Twingate incident

Twingate Controller outage

Twingate experienced a notice incident on June 3, 2022 affecting Authentication - Enterprise and Public API and 1 more component, lasting 2h 32m. The incident has been resolved; the full update timeline is below.

Started: Jun 03, 2022, 04:16 AM UTC
Resolved: Jun 03, 2022, 06:49 AM UTC
Duration: 2h 32m
Detected by Pingoru: Jun 03, 2022, 04:16 AM UTC

Affected components

Authentication - EnterprisePublic APIAdmin ConsoleAuthorizationConnector Heartbeat

Update timeline

investigating Jun 03, 2022, 04:16 AM UTC

Controller is currently experiencing an outage. Our team is investigating the issue.
investigating Jun 03, 2022, 04:54 AM UTC

During a planned Kubernetes version upgrade, our application started to fail. We failed to our standby region/cluster, but it has the same issue. We are downgrading Kubernetes version and continuing to working on the issue.
monitoring Jun 03, 2022, 05:13 AM UTC

After reverting back the Kubernetes version and failing back to our previously Active cluster, we see Twingate Service recovered. We continue to monitor.
resolved Jun 03, 2022, 06:49 AM UTC

We are marking the incident as resolved. We will provide post-mortem notes as soon as we have them.
postmortem Jun 10, 2022, 12:05 AM UTC

**Summary** On June 3rd at 3 AM UTC, Twingate started a regular Kubernetes upgrade on its main cluster. This maintenance is usually done once a month and has been performed successfully many times prior to this upgrade. It includes a version upgrade of the cluster followed by a version upgrade of node-pools, completed one at a time. Around 4:01 AM UTC, HTTP 502 errors started on our cloud load balancer instance indicating an issue with the service. While these errors were a small portion of the overall volume of requests at first, around 4:15 AM the system was fully overloaded and it turned into a full outage. Shortly after, we failed to our standby cluster in a different region of our cloud provider, but saw the same issue happening on our standby cluster too. We downgraded our active clusters node pools to the previous Kubernetes version. This added extra capacity and then we failed back to our active cluster at 5:05 AM UTC. Recovery started immediately and the service was fully recovered at 5:10 AM UTC. **Root cause** After a detailed investigation, we found that during the upgrade, network connectivity between internal components was not stable, triggering failures and retries. As a result of our application being overloaded, we failed to answer load balancer health checks which caused the 502 errors.
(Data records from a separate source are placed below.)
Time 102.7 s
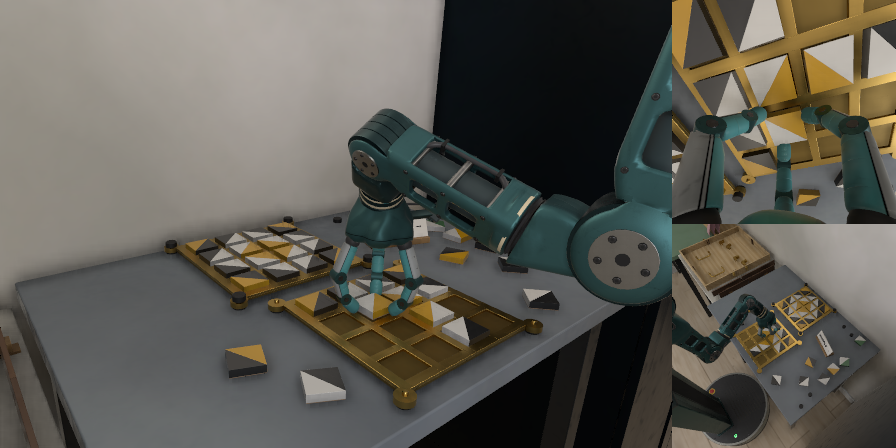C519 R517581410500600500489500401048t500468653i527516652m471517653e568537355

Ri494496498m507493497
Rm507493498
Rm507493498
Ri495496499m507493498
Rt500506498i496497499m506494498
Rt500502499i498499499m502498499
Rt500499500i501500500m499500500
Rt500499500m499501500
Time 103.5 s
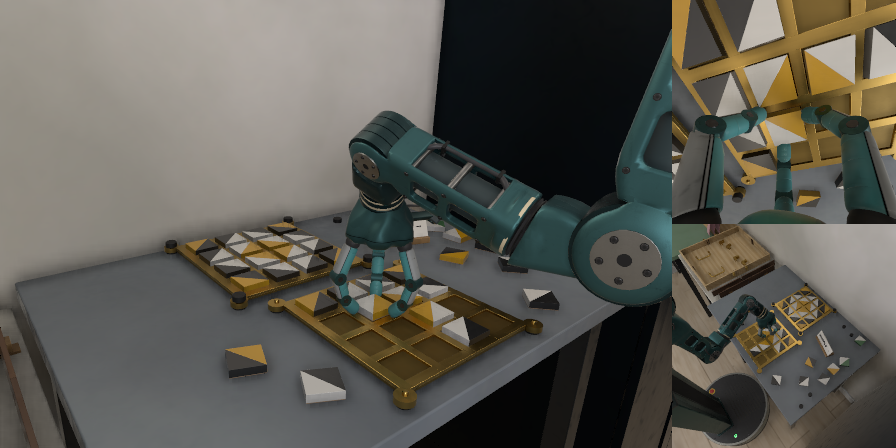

We are working with our cloud provider to analyze why the network instability happened during the upgrade. **Corrective actions** We have initiated a number of improvements: * Completed: We increased our main application capacity, tuned application and network settings between mentioned services, upgraded our in-memory key-value store, and added PDB \(pod destruction budget\). * Short-term: We will continue to tune the application and network settings between various components of Twingate. We found a bug with how our our client handles 502 errors and we are working on our client to handle the 502 errors better. * Medium-term: We are looking into two major changes: 1\) implementing Circuit Breaker functionality so our main application can stay up when a downstream service goes down, and 2\) implement a multi-region active-active setup on our cloud provider, which will enable us to better control Kubernetes upgrades \(as well as other code and configuration changes\).